Riding a Cross-Platform Wind
The media forecast calls for more cross-platform advertising. And putting traditional and digital audiences together is nothing new to Mike Kelly. That’s one reason the climate’s right for the new CEO at The Weather Channel.
Kelly had never worked in TV before being hired last year by the network’s new owners, NBC Universal, Bain Capital and Blackstone Group. But in addition to being one of the oldest and most broadly distributed cable brands, Weather is a powerhouse online and in mobile, and that’s where Kelly fits right in.
“That’s really his DNA,” says John Suhler, founding partner and president of the media-oriented private investment fund Veronis Suhler Stevenson, where Kelly served as advisor for two years. “Mike Kelly has oodles of experience in terms of advertising networks,” and that knowledge helped the investment firm understand new media as it was becoming a more important factor in evaluating media properties. “He’s also a great coach and leader. He’s got a very upbeat personality,” Suhler adds.

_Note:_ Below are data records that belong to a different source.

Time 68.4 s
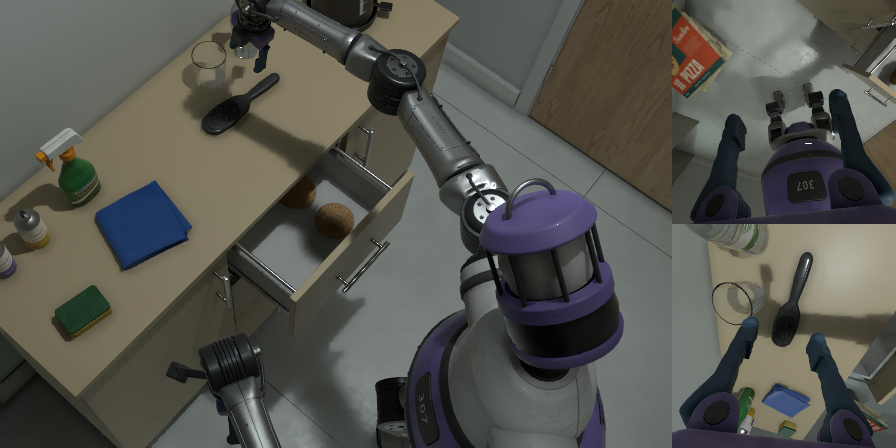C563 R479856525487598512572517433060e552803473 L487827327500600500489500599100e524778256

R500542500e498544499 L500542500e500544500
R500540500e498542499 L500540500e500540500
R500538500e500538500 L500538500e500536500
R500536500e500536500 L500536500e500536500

Kelly started his career in sales with the Chicago Tribune in 1980. He moved to Time Inc. in 1983, helped launch Entertainment Weekly in 1990 and later became its publisher. Then he left Time Warner to start American Town Network, an early digital company focusing on community-based information. He returned to Time Warner as president of AOL Media Networks from 2004 to 2007, where he built the ad business through acquisitions, growing revenues from $600 million to $2.2 billion.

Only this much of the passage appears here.